Sat, Mar 16, 2002 - Page 3 News List

Task force wants new laws to clean up party funding


Eight legislators of different political stripes formed a special task force yesterday to push for early passage of a slew of "sunshine laws" that aim to rid Taiwan's politics of moneyed influence.

At the inaugural ceremony of the task force, members of the cross-party panel vowed to transcend partisan considerations.

KMT legislator Chen Shei-saint (陳學聖), also a convener of the group, said all members have agreed to focus efforts on the passage of laws to regulate political contributions and political parties during the current legislative session.
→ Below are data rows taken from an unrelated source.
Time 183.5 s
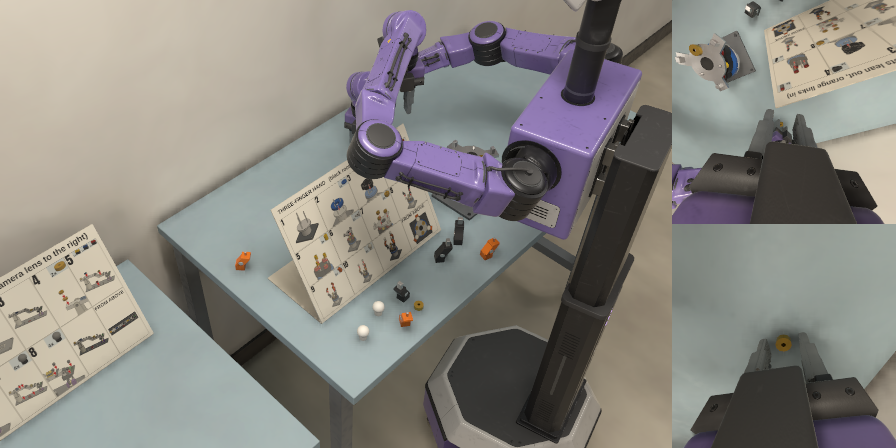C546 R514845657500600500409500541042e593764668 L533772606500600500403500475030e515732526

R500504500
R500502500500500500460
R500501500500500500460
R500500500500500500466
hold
"All members also promise to serve as a conduit for the team's communications with their own legislative caucuses in discussing provisions of these `sunshine laws,'" Chen said.

The KMT legislator added that task-force members are committed to persuading their own legislative caucuses to allow their members to vote freely should showdown votes be held in the legislature.

"Even if we may be disciplined by our own parties, we are determined to give the priority to national interests instead of partisan interests," Chen stressed.

The seven other members of the team are Su Ying-kuei (蘇盈貴) of the TSU, Lee Yung-ping (李永萍) of the PFP, Lee Wen-chung (李文忠) and Julian Kuo (郭正亮) of the DPP and Huang Teh-fu (黃德福) of the KMT.

Chen said that the passage of "sunshine laws" is a nearly unanimous campaign promise of incumbent legislators from across the political spectrum.

"It is not only mainstream public opinion, but also a cross-party consensus. And now is the time to realize our campaign promise," he said.

Also at the inaugural ceremony, legislator Eugene Chao (趙永清), who serves as the task force's chief executive, said it has been 10 years since "sunshine laws" were first broached in the legislature.

"To date, only a few relevant laws, including the Public Functionary Assets Disclosure Law (公務人員財產申報法) and the Money Laundering Prevention Law (洗錢防治法), have been passed," Chao lamented.

"As many other important bills are still pending legislative approval, the goal of establishing clean politics remains a distant dream," he said.

The new cross-party panel has arranged a priority list of bills, including measures to regulate political parties and contributions, government lobbying and information disclosure.

"We have set the target that at least one `sunshine bill' must be passed at each legislative session," Chao noted.

In addition, Chao said, the panel would continue pushing the government to draft detailed enforcement rules to facilitate the implementation of several "sunshine bills" that have already cleared the legislative floor.

As many "sunshine laws" are closely related to party interests, discussions on various provisions are likely to trigger standoffs between the ruling and opposition parties.

"All members have reached a consensus that the common interests of all citizens will take precedence over any partisan interests," Chao said.